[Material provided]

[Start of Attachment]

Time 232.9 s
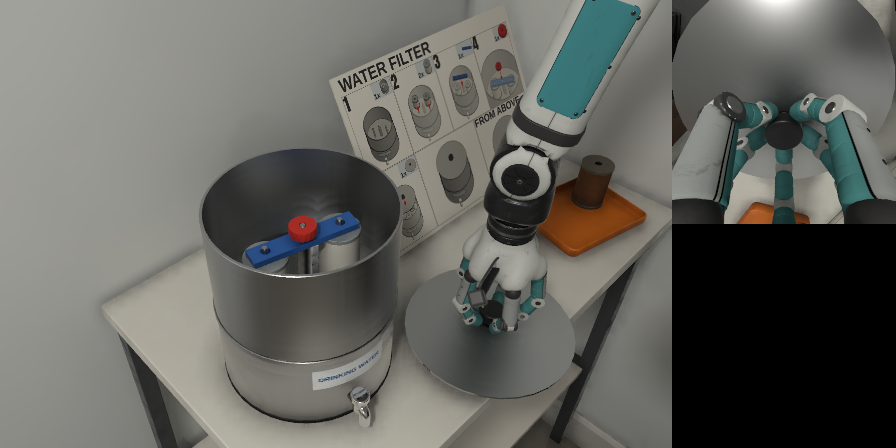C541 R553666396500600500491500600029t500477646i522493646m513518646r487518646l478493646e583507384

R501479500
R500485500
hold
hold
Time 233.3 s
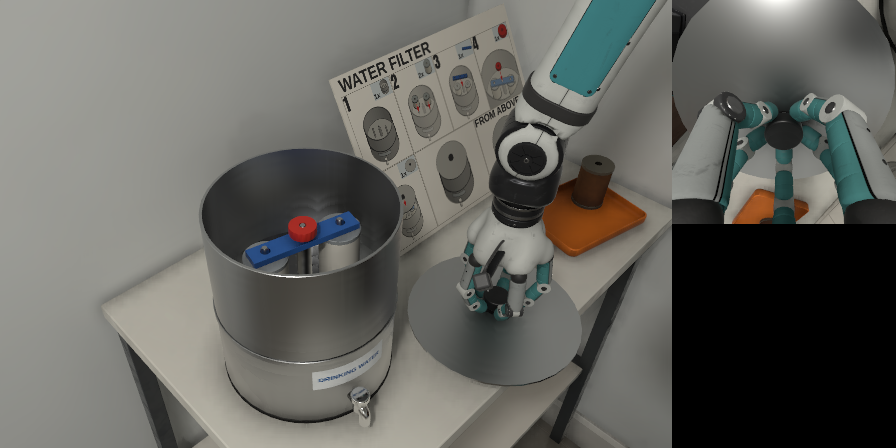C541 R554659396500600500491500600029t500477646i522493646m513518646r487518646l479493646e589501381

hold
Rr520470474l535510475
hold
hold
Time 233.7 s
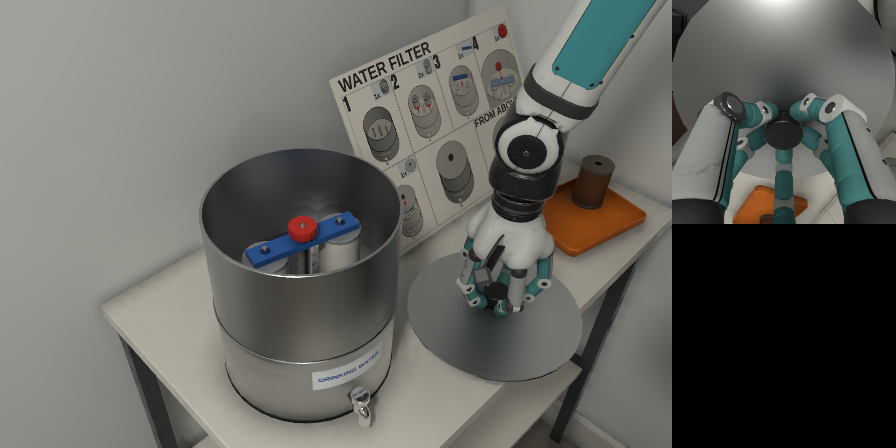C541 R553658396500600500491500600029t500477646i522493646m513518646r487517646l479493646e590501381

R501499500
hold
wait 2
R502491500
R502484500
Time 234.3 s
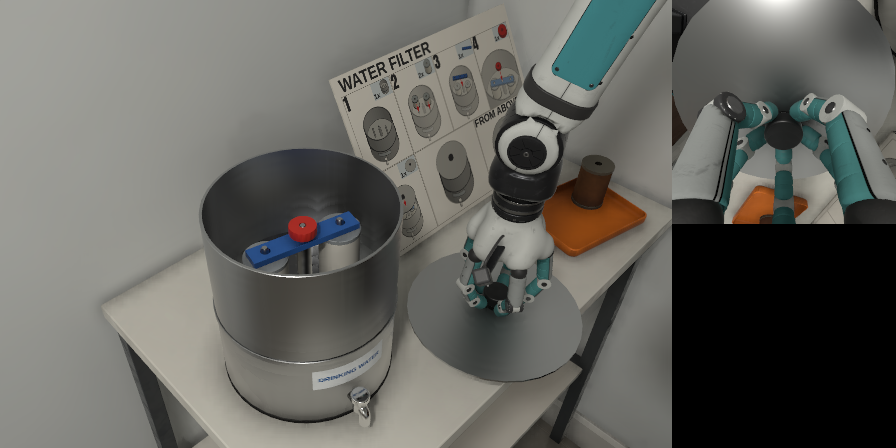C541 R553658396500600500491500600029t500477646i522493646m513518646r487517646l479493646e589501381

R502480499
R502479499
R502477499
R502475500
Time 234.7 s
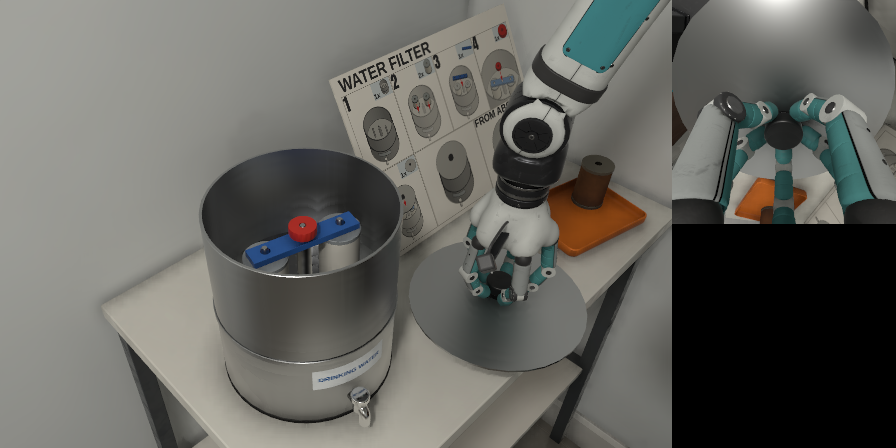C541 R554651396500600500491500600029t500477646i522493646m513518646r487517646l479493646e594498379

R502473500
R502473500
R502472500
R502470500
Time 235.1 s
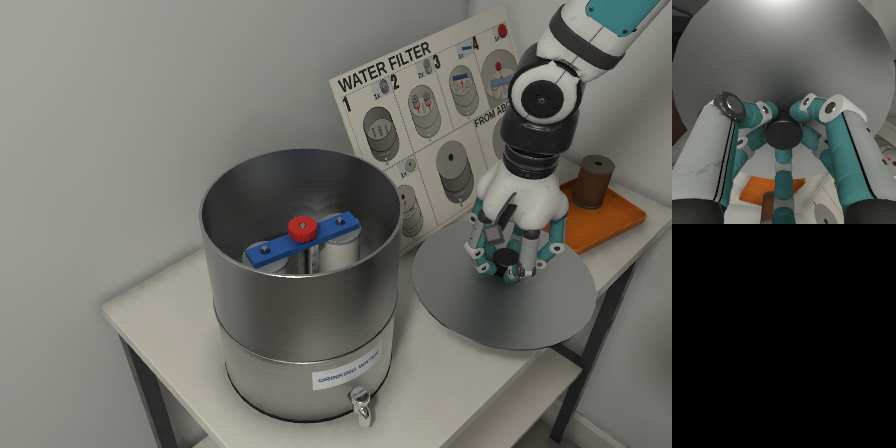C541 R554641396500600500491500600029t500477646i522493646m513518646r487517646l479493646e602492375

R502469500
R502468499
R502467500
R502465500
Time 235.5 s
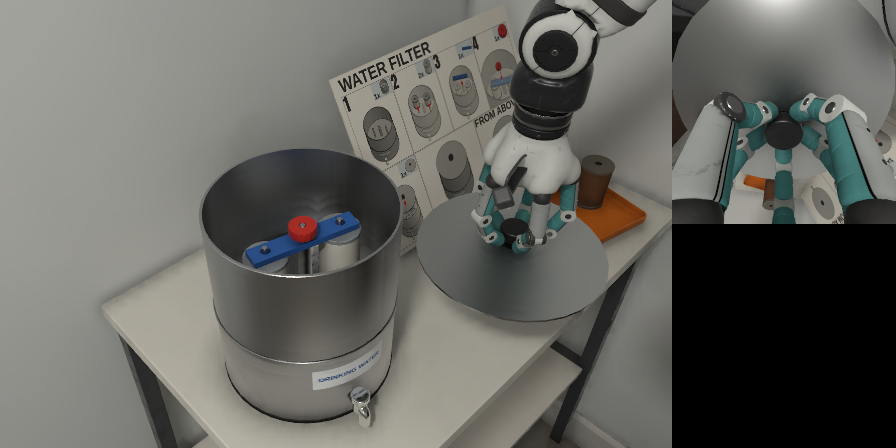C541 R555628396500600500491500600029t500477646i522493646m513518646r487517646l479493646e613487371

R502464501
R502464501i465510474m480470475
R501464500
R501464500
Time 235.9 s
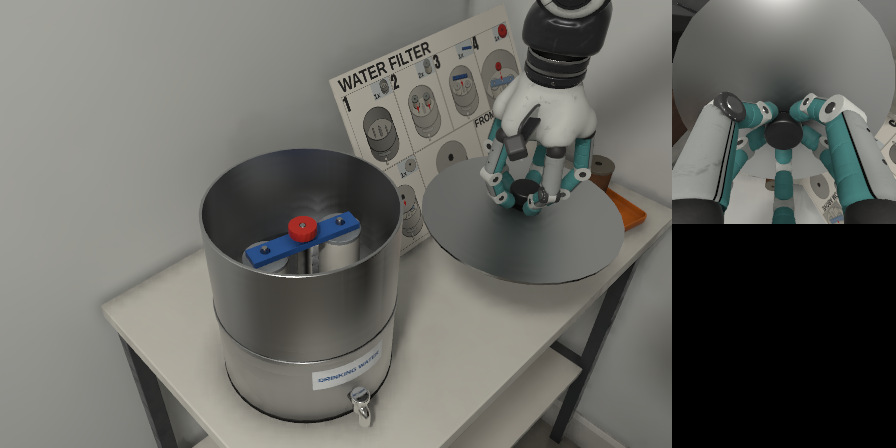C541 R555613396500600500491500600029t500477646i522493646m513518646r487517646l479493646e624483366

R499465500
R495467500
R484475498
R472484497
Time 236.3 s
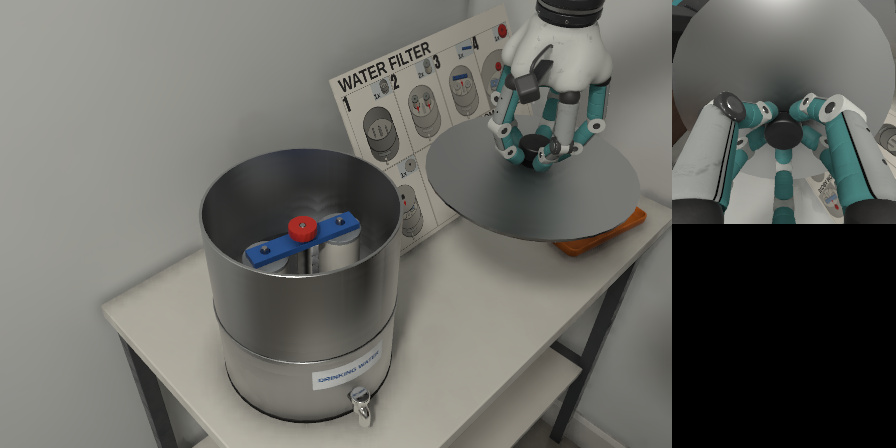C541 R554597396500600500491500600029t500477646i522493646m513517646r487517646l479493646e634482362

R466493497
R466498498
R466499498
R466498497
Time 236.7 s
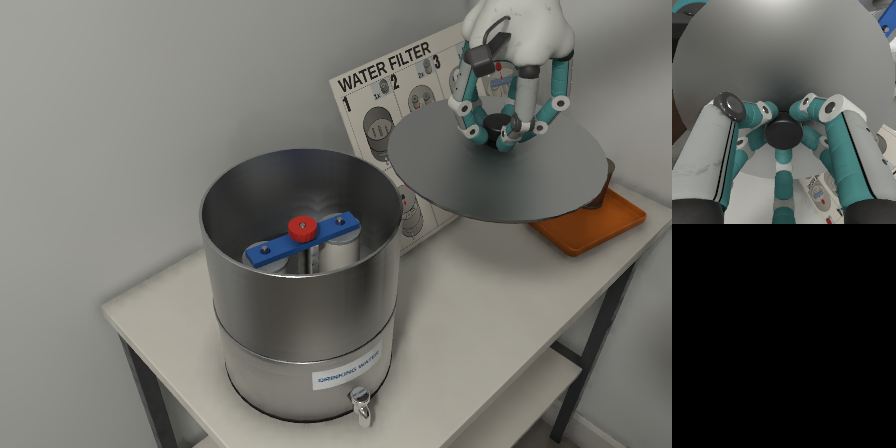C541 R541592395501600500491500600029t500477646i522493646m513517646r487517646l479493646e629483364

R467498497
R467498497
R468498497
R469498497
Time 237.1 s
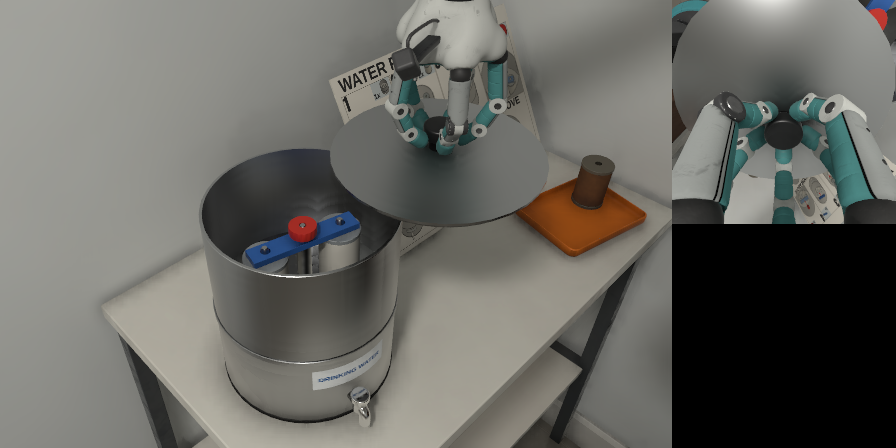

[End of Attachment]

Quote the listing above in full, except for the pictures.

Time 232.9 s
C541 R553666396500600500491500600029t500477646i522493646m513518646r487518646l478493646e583507384

R501479500
R500485500
hold
hold
Time 233.3 s
C541 R554659396500600500491500600029t500477646i522493646m513518646r487518646l479493646e589501381

hold
Rr520470474l535510475
hold
hold
Time 233.7 s
C541 R553658396500600500491500600029t500477646i522493646m513518646r487517646l479493646e590501381

R501499500
hold
wait 2
R502491500
R502484500
Time 234.3 s
C541 R553658396500600500491500600029t500477646i522493646m513518646r487517646l479493646e589501381

R502480499
R502479499
R502477499
R502475500
Time 234.7 s
C541 R554651396500600500491500600029t500477646i522493646m513518646r487517646l479493646e594498379

R502473500
R502473500
R502472500
R502470500
Time 235.1 s
C541 R554641396500600500491500600029t500477646i522493646m513518646r487517646l479493646e602492375

R502469500
R502468499
R502467500
R502465500
Time 235.5 s
C541 R555628396500600500491500600029t500477646i522493646m513518646r487517646l479493646e613487371

R502464501
R502464501i465510474m480470475
R501464500
R501464500
Time 235.9 s
C541 R555613396500600500491500600029t500477646i522493646m513518646r487517646l479493646e624483366

R499465500
R495467500
R484475498
R472484497
Time 236.3 s
C541 R554597396500600500491500600029t500477646i522493646m513517646r487517646l479493646e634482362

R466493497
R466498498
R466499498
R466498497
Time 236.7 s
C541 R541592395501600500491500600029t500477646i522493646m513517646r487517646l479493646e629483364

R467498497
R467498497
R468498497
R469498497
Time 237.1 s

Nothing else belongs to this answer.